Он, страшное конфузясь, сунул её букет красных роз, которые купил по дороге, и уже знал, что даже это не имеет никакого смысла, как нет никакого смысла в его бессмысленной жизни, в которой он только и делает, что барахтается от одного берега к другому.
Она, всё так же тяжело опираясь на трость и явно оберегая ногу, провела его в прекрасную, светлую, белую комнату, обставленную белой мебелью с позолотой, с большим зеркалом во всю стену; и на его молчаливый вопрос сказала:
- Она скоро будет такой же длины, как левая, и смогу ходить, не хромая.
- Я не знал, - промямлил он и поймал себя на том, что впервые за много лет говорит всерьёз, не скоморошествует, не кривляется, а как когда-то в детстве, когда дрался на переменах в школе или хулиганил дома, исключительно честно и вдумчиво.
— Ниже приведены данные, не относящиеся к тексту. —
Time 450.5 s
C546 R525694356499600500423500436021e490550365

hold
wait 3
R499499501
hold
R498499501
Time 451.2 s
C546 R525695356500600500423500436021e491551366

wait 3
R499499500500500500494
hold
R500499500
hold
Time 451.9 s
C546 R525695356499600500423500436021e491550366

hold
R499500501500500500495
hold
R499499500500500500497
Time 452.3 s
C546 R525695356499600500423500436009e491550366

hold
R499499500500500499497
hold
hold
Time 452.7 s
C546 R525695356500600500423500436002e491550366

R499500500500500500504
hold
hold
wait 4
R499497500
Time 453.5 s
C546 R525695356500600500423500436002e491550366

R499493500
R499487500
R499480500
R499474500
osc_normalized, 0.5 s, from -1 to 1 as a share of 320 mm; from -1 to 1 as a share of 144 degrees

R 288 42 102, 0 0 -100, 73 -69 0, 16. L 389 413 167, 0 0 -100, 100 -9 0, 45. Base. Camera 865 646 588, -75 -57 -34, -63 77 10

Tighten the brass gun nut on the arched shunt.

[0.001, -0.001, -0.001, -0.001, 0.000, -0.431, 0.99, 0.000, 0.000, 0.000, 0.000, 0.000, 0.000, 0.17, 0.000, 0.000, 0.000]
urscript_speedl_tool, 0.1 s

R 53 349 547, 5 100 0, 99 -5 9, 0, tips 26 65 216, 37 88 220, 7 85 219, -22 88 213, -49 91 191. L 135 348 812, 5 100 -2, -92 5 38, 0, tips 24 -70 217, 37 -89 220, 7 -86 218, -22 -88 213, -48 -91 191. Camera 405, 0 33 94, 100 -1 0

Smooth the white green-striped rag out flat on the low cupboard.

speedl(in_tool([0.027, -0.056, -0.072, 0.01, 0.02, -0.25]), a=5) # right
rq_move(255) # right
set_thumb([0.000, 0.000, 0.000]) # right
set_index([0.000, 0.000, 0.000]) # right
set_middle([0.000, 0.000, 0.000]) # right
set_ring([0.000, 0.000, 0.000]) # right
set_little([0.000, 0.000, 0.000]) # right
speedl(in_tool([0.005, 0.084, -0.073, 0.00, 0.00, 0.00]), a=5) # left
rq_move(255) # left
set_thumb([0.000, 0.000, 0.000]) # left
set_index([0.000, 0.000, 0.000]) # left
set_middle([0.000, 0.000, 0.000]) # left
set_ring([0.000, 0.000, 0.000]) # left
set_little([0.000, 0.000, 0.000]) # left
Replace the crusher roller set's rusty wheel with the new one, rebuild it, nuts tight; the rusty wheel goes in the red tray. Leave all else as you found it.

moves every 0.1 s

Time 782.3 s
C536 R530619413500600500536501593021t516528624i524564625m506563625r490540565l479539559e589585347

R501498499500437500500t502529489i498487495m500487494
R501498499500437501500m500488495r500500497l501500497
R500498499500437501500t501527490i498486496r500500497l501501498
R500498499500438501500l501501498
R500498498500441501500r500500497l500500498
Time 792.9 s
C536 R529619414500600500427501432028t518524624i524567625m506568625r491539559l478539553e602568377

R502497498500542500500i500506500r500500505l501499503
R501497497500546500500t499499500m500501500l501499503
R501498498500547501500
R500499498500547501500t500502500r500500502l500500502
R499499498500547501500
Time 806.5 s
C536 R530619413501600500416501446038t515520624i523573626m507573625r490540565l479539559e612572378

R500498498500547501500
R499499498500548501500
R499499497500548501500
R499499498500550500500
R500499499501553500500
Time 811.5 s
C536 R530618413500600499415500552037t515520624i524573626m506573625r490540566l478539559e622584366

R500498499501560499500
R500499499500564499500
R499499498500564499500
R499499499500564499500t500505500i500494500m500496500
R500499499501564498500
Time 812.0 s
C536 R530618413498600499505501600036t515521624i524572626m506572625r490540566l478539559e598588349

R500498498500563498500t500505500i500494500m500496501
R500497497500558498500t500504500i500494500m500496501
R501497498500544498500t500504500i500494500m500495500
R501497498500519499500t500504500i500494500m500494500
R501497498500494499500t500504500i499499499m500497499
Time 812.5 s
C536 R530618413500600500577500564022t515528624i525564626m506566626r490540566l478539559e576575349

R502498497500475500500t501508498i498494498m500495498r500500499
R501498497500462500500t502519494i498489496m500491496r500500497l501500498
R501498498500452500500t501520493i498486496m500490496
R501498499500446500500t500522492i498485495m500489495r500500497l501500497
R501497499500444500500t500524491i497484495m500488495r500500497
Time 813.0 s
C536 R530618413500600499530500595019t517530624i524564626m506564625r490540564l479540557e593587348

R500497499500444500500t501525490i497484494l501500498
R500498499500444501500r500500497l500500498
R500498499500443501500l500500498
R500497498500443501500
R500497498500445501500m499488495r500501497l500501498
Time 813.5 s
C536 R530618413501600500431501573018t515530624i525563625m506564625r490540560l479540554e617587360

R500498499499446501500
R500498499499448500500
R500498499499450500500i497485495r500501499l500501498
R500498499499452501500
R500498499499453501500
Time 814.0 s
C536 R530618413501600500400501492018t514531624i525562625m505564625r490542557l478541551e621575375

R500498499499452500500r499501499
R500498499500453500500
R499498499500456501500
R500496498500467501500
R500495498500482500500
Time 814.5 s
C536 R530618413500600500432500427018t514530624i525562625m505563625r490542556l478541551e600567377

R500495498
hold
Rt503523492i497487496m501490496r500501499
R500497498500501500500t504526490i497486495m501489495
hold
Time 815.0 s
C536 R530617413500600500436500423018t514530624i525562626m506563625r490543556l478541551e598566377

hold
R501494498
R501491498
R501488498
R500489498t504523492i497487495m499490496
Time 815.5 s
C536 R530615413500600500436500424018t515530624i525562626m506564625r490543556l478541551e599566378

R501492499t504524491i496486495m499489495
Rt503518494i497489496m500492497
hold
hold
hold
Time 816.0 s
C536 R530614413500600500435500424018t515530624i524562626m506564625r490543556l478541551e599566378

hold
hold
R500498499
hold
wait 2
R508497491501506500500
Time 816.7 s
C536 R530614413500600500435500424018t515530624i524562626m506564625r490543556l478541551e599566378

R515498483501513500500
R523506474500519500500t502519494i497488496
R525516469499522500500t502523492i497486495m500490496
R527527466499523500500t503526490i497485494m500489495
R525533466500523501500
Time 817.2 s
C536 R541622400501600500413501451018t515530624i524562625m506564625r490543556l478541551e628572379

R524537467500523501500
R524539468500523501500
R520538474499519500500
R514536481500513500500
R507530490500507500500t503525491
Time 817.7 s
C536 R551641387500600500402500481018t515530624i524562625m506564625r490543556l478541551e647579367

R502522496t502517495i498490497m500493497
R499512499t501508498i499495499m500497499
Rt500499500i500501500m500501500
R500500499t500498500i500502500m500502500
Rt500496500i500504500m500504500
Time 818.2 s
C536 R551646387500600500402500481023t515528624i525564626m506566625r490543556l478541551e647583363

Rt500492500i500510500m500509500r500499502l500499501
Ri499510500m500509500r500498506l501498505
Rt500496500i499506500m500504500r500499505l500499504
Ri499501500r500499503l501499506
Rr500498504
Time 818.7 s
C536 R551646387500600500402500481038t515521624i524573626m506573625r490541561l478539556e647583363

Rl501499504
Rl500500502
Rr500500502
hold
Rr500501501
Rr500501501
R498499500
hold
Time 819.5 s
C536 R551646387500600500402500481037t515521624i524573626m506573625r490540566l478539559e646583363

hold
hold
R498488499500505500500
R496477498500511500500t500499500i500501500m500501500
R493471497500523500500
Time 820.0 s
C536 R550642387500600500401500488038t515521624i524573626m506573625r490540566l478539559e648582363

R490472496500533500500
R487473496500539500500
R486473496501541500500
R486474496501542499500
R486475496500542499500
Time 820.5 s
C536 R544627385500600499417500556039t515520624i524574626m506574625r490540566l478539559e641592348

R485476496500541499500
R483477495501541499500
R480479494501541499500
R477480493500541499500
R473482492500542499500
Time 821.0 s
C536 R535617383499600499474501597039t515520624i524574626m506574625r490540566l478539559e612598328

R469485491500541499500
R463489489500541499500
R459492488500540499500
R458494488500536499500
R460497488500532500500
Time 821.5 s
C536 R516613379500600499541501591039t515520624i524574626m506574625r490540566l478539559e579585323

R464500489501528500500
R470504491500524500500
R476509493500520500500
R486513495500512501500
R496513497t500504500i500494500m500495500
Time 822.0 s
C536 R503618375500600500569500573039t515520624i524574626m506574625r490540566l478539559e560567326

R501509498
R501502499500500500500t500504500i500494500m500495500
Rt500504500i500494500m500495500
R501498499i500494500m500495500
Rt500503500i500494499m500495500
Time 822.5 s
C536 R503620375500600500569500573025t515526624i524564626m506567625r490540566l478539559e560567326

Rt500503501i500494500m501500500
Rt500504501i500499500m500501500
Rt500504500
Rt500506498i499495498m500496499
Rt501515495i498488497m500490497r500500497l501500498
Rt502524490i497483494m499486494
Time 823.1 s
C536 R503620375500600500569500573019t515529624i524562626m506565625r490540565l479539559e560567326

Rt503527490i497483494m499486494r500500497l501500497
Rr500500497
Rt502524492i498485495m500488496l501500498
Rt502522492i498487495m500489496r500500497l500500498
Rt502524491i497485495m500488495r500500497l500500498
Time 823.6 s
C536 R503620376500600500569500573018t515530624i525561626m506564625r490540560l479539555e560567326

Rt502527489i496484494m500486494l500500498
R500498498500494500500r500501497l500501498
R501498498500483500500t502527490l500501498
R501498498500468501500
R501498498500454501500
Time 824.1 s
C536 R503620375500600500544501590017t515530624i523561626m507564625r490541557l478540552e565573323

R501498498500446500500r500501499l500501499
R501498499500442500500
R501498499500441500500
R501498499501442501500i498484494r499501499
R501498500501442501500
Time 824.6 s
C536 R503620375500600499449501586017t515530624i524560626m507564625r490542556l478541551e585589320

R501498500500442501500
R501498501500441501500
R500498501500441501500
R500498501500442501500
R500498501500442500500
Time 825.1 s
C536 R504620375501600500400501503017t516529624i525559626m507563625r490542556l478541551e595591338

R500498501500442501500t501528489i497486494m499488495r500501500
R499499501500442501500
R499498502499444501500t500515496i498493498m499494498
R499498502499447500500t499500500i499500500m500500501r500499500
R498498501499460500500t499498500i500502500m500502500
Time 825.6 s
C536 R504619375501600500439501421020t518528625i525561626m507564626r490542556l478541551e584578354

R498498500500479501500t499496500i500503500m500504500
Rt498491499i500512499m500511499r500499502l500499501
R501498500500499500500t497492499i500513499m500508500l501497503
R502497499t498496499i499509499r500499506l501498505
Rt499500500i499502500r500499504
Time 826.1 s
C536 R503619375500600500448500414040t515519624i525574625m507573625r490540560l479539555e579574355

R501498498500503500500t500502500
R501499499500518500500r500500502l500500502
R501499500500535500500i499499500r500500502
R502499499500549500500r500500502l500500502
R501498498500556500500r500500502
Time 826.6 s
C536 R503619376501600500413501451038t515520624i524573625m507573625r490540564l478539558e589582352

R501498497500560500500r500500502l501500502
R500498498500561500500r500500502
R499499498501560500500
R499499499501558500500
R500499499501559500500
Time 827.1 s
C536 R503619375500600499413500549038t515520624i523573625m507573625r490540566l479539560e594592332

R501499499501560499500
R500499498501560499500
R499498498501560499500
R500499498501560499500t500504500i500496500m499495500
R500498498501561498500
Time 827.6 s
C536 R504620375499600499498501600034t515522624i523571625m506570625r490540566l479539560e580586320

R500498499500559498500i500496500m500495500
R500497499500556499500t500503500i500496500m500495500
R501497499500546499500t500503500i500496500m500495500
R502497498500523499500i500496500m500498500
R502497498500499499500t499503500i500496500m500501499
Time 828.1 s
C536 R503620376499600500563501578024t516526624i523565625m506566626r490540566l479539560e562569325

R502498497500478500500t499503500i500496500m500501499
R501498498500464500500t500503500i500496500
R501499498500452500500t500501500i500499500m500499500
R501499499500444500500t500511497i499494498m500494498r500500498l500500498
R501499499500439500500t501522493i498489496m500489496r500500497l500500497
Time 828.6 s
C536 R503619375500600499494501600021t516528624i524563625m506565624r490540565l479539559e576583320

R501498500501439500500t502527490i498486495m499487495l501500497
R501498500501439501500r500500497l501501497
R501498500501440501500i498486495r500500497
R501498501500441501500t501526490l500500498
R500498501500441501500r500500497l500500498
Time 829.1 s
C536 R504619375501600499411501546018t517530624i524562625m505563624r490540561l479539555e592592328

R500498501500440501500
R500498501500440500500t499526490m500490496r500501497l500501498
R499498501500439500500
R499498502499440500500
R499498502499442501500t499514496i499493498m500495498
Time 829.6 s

- Всё уже позади, - сказала она, облегчая ему душу. - Я ещё сломала два рёбра и повредила позвоночник, - сообщила она почти весело, словно о каком-то другом человеке, - но с этим уже всё позади. Осталась только нога, - присела она на диван и вытянула правую ногу. Трость она отставила так, чтобы она не упала на пол.
С этого момента в нём вдруг что-то перевернулось, словно пала пелена, и кто-то далекий страшно знакомый голосом Евгении Таганцевой, позвал его: 'Павел... Павел...', хотя она, конечно, сидела напротив, и он дёрнулся, прислушался, безуспешно завертел головой, но ничего, кроме вечного городского шума, больше не услышал. И тогда ему страшно захотелось, чтобы всё это было просто сном.
- Спасибо тебе... - сказала она, глядя на него незнакомым взглядом.
- За что? - болезненно очнулся он.
- За то, что дал мне прыгнуть.
- Дал прыгнуть... - машинально повторил он, глядя перед собой ничего не видящим взглядом.